The upper end of the column body 7 is provided with a guide sleeve 38, the upper end of the guide sleeve 38 is provided with an inward flange 39, the upper end of the pressing rod 23 is provided with a pressing block 40, and the upper side of the pressing block 40 is provided with a handle 41 which is convenient for rotating the pressing block 40. The handle 41 is L-shaped. The fourth spring 24 is sleeved on the pressing rod 23, the upper end of the fourth spring 24 is connected to the pressing block 40, and the lower end of the fourth spring 24 is connected to the cylinder 7.

Principle of embodiment:

for convenience of explanation, the left side, the front side, and the rear side are defined as follows: the flange 2 is arranged on the left side of the bottom plate 1, the electric energy meter 47 is arranged on the front side of the bottom plate 1, the line box 48 is arranged on the rear side of the bottom plate 1, a general electric wire can be bent to be Z-shaped in actual connection, and the bent electric wire comprises two vertical sections and a transverse section which are parallel to each other.
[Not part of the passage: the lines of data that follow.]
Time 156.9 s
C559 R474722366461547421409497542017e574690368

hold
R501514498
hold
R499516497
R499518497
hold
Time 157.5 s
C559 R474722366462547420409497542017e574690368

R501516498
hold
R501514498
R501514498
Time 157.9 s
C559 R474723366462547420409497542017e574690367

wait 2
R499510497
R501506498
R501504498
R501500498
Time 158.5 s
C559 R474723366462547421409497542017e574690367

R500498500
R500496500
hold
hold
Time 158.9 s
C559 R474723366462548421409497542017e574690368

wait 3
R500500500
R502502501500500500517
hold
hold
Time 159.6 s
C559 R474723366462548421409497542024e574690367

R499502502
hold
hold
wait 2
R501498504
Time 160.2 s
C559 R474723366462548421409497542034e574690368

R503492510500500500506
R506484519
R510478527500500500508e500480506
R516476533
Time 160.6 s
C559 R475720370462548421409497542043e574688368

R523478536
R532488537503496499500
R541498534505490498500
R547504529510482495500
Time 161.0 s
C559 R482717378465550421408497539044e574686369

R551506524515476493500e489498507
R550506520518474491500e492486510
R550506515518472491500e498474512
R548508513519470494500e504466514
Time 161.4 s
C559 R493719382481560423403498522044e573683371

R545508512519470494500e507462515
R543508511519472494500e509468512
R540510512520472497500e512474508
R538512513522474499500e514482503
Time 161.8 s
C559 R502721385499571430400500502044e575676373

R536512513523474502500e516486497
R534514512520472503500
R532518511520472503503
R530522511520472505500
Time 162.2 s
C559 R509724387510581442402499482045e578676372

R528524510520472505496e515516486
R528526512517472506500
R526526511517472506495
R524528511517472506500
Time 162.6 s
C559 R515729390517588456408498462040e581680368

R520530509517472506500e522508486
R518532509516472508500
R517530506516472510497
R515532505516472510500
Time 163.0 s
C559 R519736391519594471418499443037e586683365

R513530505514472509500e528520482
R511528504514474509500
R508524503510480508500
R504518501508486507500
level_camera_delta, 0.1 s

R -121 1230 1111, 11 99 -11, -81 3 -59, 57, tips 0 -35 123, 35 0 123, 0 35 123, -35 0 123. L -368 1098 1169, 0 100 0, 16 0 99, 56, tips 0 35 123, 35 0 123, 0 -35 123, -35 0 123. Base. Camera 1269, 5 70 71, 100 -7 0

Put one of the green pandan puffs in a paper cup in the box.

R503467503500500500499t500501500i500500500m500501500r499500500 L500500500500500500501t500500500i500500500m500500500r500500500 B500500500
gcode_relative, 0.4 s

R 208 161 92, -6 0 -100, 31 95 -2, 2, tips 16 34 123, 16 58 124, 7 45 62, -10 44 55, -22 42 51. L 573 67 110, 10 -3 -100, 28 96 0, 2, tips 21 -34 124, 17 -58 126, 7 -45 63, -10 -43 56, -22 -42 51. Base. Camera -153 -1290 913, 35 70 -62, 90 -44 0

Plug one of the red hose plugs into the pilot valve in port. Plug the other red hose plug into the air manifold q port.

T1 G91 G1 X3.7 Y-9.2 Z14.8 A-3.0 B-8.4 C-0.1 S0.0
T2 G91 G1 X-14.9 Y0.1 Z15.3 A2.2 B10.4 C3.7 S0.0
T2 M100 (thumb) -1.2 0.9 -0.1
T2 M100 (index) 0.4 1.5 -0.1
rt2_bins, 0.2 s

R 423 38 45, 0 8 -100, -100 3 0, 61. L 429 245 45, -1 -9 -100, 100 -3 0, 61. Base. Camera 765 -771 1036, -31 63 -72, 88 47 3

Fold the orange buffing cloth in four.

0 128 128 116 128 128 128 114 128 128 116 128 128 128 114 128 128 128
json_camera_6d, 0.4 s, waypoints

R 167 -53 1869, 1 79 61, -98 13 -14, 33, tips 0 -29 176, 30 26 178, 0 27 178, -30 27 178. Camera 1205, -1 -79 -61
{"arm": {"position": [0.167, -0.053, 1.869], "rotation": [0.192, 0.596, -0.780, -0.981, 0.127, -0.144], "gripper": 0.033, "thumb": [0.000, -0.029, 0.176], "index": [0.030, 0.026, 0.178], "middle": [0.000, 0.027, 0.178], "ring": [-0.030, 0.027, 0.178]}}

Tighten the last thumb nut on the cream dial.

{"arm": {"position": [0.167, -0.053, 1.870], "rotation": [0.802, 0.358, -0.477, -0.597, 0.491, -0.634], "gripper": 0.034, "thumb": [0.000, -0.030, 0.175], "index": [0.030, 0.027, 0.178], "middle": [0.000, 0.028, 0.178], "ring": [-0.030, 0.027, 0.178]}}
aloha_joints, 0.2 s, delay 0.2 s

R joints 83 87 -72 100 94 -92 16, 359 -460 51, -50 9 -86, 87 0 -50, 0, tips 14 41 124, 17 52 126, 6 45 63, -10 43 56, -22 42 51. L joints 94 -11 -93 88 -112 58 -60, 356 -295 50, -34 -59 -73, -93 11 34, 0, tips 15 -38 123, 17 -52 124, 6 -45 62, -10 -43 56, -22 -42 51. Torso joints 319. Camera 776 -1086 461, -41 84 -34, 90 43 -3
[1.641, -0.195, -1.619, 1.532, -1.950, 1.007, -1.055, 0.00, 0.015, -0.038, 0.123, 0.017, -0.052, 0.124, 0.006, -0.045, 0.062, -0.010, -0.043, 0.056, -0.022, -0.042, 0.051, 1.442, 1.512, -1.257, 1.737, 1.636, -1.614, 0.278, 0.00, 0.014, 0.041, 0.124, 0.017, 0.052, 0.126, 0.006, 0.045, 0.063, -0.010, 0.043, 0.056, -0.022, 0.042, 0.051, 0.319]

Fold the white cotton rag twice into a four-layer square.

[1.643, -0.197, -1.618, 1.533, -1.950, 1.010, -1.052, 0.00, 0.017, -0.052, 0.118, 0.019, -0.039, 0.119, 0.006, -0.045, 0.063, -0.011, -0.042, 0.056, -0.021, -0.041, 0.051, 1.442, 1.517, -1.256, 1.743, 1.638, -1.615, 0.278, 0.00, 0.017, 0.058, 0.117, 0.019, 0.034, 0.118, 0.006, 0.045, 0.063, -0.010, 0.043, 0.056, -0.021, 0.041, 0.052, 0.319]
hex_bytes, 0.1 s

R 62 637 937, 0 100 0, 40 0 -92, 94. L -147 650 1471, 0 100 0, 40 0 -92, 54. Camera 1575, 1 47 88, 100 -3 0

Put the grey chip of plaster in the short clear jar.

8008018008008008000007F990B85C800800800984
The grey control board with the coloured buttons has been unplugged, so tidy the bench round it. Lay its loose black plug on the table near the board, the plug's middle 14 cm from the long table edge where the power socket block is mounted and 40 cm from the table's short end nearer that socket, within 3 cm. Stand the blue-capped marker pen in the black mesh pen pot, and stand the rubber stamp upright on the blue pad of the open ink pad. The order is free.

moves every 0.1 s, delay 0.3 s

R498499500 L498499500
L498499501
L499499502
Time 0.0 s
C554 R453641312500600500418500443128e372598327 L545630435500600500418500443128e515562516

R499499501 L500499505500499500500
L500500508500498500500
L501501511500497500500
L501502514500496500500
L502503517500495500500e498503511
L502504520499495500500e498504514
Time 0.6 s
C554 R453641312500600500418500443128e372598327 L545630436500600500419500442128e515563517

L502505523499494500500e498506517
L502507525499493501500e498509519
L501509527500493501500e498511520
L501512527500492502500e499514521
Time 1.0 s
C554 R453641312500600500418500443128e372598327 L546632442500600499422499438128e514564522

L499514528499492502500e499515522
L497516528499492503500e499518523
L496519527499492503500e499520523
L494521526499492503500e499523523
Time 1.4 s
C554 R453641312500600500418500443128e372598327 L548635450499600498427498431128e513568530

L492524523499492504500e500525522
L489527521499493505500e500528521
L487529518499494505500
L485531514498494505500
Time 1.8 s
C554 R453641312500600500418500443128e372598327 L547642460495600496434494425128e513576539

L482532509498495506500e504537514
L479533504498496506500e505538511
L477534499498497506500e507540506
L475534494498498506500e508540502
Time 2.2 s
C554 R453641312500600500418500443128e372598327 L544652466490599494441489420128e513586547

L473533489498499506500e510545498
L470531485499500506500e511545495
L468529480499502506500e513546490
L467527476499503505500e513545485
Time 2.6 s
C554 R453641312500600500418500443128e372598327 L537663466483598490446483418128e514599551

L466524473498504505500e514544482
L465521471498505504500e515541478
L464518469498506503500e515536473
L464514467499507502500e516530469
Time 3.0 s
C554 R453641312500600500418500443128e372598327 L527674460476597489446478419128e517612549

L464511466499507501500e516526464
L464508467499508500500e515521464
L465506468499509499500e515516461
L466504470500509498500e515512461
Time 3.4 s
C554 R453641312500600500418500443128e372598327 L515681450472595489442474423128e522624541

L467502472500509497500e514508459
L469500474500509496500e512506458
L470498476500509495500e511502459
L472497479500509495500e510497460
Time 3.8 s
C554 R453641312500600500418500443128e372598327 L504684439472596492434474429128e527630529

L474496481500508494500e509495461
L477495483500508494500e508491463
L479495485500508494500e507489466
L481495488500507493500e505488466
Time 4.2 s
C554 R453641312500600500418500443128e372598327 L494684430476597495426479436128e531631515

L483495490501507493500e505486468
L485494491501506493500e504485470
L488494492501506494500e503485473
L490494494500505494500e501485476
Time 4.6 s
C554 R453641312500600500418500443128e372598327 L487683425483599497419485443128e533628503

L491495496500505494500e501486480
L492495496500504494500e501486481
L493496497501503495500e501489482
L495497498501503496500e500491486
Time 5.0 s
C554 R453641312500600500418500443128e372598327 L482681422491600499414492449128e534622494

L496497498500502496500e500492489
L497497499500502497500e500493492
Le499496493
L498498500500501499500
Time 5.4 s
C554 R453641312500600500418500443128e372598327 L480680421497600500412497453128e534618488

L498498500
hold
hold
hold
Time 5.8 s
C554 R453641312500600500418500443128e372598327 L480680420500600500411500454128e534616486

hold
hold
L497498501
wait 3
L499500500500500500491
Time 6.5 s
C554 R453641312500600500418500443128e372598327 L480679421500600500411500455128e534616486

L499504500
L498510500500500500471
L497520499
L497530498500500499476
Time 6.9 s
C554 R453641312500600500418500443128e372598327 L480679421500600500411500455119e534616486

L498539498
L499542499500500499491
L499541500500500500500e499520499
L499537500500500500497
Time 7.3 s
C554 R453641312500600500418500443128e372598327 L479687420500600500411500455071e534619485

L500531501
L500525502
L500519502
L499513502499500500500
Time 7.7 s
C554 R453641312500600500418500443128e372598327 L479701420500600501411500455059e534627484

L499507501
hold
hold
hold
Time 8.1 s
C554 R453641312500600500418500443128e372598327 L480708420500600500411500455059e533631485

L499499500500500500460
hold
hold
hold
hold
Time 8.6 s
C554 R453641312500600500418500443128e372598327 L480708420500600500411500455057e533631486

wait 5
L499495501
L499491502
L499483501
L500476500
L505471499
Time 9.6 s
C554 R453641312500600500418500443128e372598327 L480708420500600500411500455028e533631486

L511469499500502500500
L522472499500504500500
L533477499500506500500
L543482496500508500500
The principle of the unlocking mechanism will be explained below, where a first one-way bearing 20 and a second one-way bearing 22 are respectively used on the first transmission shaft and the second transmission shaft, and the effect achieved is that: when a certain pressing block 40 is rotated clockwise by hand, under the action of the pressing transmission wheel 35, the first transition wheel 36 and the first transmission bevel gear 33, the corresponding first branch shafts 19 rotate, under the action of the first one-way bearing 20, all the first branch shafts 19 positioned at the front sides of the first branch shafts 19 synchronously rotate, but the other first branch shafts 19 do not rotate, under the action of the rotating first branch shafts 19, the corresponding first connecting rods 29 rotate, then the first gear 27 drives the rack 26 to move, the rack 26 pushes the stop piece 16 out of the slot 18, then the pressing plate 8 rotates downwards under the action of the stop piece 16, then the sliding block 14 moves downwards under the action of the spring 15, it needs to be mentioned that, when the rack 26 moves, the second gear 28 also rotates, then the corresponding second connecting rod 30 also drives the second branch shaft 21 to rotate, and the direction of rotation of the second branch shaft 21 is opposite to the direction of rotation of the second branch shaft 21, however, the second sub-shaft 21 located at the rear side of the pressing block 40 rotated by hand is not rotated by the second one-way bearing 22, see fig. 5.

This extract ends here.